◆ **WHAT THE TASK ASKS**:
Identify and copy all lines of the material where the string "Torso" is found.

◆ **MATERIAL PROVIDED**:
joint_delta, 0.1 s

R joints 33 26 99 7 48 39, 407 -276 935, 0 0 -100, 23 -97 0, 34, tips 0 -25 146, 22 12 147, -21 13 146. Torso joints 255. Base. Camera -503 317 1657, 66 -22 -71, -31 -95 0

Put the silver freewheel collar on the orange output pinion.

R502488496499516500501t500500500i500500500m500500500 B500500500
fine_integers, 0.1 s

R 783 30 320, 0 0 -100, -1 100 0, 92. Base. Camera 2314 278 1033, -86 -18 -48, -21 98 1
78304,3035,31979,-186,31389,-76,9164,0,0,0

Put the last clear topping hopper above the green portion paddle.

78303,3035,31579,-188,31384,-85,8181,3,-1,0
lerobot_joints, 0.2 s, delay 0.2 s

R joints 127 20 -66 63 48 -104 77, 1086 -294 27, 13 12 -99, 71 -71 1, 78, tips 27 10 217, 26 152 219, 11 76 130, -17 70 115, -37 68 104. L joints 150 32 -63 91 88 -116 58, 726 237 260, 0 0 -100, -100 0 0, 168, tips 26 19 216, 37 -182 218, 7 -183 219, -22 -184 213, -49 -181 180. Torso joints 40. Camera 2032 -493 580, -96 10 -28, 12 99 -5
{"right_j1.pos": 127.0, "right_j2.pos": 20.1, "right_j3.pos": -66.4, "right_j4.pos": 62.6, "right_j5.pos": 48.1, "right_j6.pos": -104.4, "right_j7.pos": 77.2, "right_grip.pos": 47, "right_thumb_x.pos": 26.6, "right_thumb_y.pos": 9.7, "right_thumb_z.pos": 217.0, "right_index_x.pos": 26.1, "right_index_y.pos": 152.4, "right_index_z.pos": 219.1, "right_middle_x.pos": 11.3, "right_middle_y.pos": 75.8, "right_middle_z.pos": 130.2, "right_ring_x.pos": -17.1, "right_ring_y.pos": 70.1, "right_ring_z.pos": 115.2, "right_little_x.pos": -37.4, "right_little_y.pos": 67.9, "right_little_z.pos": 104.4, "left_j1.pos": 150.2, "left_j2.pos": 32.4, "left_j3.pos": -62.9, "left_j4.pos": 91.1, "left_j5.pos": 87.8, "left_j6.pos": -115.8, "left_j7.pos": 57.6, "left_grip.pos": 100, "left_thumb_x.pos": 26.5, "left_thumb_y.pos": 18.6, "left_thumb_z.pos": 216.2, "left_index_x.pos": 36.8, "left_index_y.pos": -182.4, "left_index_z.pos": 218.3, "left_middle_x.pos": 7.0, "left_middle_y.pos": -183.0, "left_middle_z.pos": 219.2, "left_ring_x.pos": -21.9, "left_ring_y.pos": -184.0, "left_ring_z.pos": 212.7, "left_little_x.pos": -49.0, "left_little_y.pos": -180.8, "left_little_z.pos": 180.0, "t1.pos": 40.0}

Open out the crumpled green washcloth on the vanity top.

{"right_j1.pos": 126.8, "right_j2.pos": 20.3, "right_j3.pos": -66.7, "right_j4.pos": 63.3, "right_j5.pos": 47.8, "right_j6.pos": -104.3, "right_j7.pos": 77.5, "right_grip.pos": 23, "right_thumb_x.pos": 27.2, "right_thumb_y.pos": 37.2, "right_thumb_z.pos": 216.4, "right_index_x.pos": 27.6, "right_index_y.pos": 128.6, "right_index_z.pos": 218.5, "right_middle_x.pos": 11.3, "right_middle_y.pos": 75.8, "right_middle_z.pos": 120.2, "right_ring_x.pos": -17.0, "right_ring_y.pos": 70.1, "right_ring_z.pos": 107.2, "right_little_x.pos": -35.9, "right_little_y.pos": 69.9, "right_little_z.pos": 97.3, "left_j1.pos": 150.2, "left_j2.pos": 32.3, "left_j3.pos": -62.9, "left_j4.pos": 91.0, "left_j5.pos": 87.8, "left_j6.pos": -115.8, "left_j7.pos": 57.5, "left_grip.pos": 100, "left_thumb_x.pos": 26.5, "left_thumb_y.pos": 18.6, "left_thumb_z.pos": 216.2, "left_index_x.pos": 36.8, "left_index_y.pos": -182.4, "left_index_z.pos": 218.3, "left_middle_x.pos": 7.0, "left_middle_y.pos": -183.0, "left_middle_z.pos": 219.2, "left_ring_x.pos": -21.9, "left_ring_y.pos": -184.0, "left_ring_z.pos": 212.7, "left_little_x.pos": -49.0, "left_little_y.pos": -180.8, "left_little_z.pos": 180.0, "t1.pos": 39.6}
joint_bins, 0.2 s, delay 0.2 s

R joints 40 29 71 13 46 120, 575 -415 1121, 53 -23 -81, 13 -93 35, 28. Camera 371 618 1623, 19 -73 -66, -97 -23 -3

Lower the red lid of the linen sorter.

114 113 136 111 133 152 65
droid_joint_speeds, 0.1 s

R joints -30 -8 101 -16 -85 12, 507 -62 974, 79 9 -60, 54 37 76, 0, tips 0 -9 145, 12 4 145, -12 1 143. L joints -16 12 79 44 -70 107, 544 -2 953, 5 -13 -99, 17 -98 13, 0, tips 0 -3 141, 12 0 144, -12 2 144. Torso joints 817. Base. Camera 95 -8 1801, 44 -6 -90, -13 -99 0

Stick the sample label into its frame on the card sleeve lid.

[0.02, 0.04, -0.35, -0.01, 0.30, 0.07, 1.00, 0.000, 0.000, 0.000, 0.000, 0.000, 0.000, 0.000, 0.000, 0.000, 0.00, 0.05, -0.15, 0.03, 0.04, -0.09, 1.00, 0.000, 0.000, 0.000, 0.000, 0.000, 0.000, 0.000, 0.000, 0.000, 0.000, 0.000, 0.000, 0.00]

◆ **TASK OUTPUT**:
R joints 33 26 99 7 48 39, 407 -276 935, 0 0 -100, 23 -97 0, 34, tips 0 -25 146, 22 12 147, -21 13 146. Torso joints 255. Base. Camera -503 317 1657, 66 -22 -71, -31 -95 0
R joints 127 20 -66 63 48 -104 77, 1086 -294 27, 13 12 -99, 71 -71 1, 78, tips 27 10 217, 26 152 219, 11 76 130, -17 70 115, -37 68 104. L joints 150 32 -63 91 88 -116 58, 726 237 260, 0 0 -100, -100 0 0, 168, tips 26 19 216, 37 -182 218, 7 -183 219, -22 -184 213, -49 -181 180. Torso joints 40. Camera 2032 -493 580, -96 10 -28, 12 99 -5
R joints -30 -8 101 -16 -85 12, 507 -62 974, 79 9 -60, 54 37 76, 0, tips 0 -9 145, 12 4 145, -12 1 143. L joints -16 12 79 44 -70 107, 544 -2 953, 5 -13 -99, 17 -98 13, 0, tips 0 -3 141, 12 0 144, -12 2 144. Torso joints 817. Base. Camera 95 -8 1801, 44 -6 -90, -13 -99 0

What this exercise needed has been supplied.